What it means: Devices in the same group can DMA into each other unless the platform provides proper isolation. If your GPU shares a group with a USB controller you need for the host, you’re stuck or you’re about to do something risky.

Decision: If grouping is clean, proceed. If grouping is messy, consider moving the device to another slot, changing bifurcation settings, updating BIOS, or—only if you accept the trade-off—using ACS override.

7) Verify the device supports reset (FLR) or note that it doesn’t

cr0x@server:~$ lspci -s 01:00.0 -vv | egrep -i 'Capabilities:.*Express|FLR|Reset' -n
12:Capabilities: [60] Express (v2) Endpoint, MSI 00
55:    DevCtl2: Completion Timeout: 50us to 50ms, TimeoutDis- FLR+

What it means: FLR+ suggests Function Level Reset support. It’s not a guarantee of happiness, but it’s a good sign. Some devices (especially older GPUs) will pass through once and then wedge until a host reboot.

Decision: If no FLR and you see recurring “device is in use” or “failed to reset” problems, plan operationally: host reboot between assignments, or choose different hardware.

Joke #1: PCI passthrough is like dating a printer—everything seems fine until you actually need it to work.

8) Ensure the host binds the device to vfio-pci (and not nouveau/nvidia/amdgpu)

cr0x@server:~$ lspci -k -s 01:00.0
01:00.0 VGA compatible controller: NVIDIA Corporation TU104 [GeForce RTX 2080]
Subsystem: Micro-Star International Co., Ltd. [MSI] TU104 [GeForce RTX 2080]
Kernel driver in use: vfio-pci
Kernel modules: nvidiafb, nouveau

What it means: “Kernel driver in use” must be vfio-pci. “Kernel modules” can list possible modules; that’s fine.

Decision: If a vendor driver is in use, fix binding: add device IDs to vfio-pci, blacklist conflicting drivers, rebuild initramfs, reboot, re-check.

9) Confirm vfio modules load and are present in initramfs

cr0x@server:~$ lsmod | egrep 'vfio|kvm'
vfio_pci               16384  0
vfio_pci_core          73728  1 vfio_pci
vfio_iommu_type1       45056  0
vfio                   45056  2 vfio_pci_core,vfio_iommu_type1
kvm_intel             401408  0
kvm                  1343488  1 kvm_intel

What it means: If VFIO core modules aren’t loaded, you’re not ready.
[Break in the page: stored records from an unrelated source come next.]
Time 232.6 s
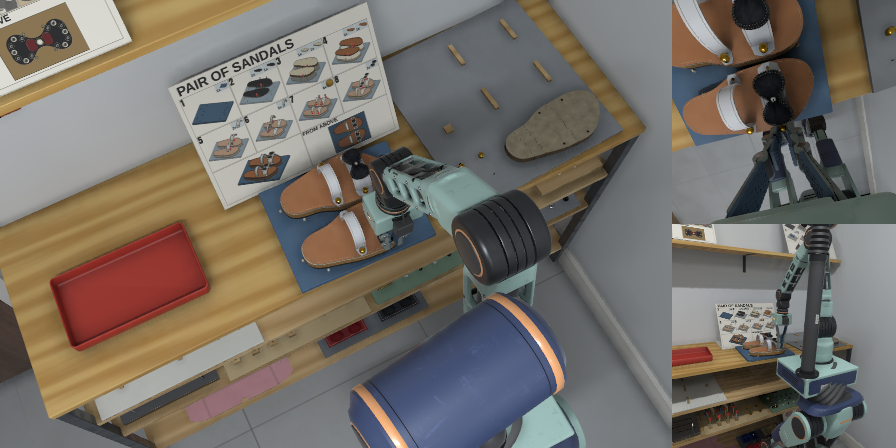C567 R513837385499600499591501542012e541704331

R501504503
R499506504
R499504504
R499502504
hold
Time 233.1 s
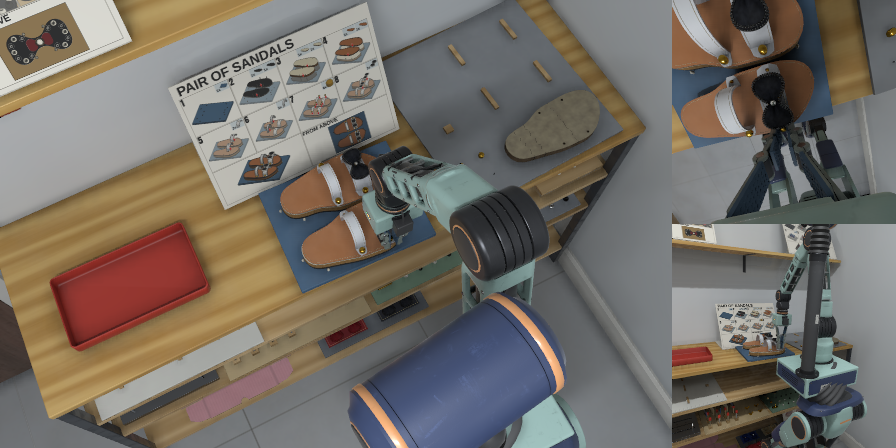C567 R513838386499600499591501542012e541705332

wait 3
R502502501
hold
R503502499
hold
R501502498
If they only load after the host driver grabbed the device, you can still lose the race.

Decision: If module load order is wrong, add modules to /etc/modules, ensure correct vfio-pci IDs, and regenerate initramfs so vfio binds early.

10) Verify Proxmox/QEMU actually uses IOMMU in the VM configuration

cr0x@server:~$ qm config 101 | egrep -i 'hostpci|machine|bios|efidisk|args'
bios: ovmf
machine: q35
hostpci0: 01:00,pcie=1,x-vga=1
hostpci1: 01:00.1,pcie=1
efidisk0: local-lvm:vm-101-disk-0,efitype=4m,pre-enrolled-keys=1
args: -cpu host

What it means: For GPUs and many PCIe devices, q35 + pcie=1 is the sane default. Passing both GPU and its audio function avoids half-attached devices. OVMF is typical for modern Windows and UEFI Linux guests.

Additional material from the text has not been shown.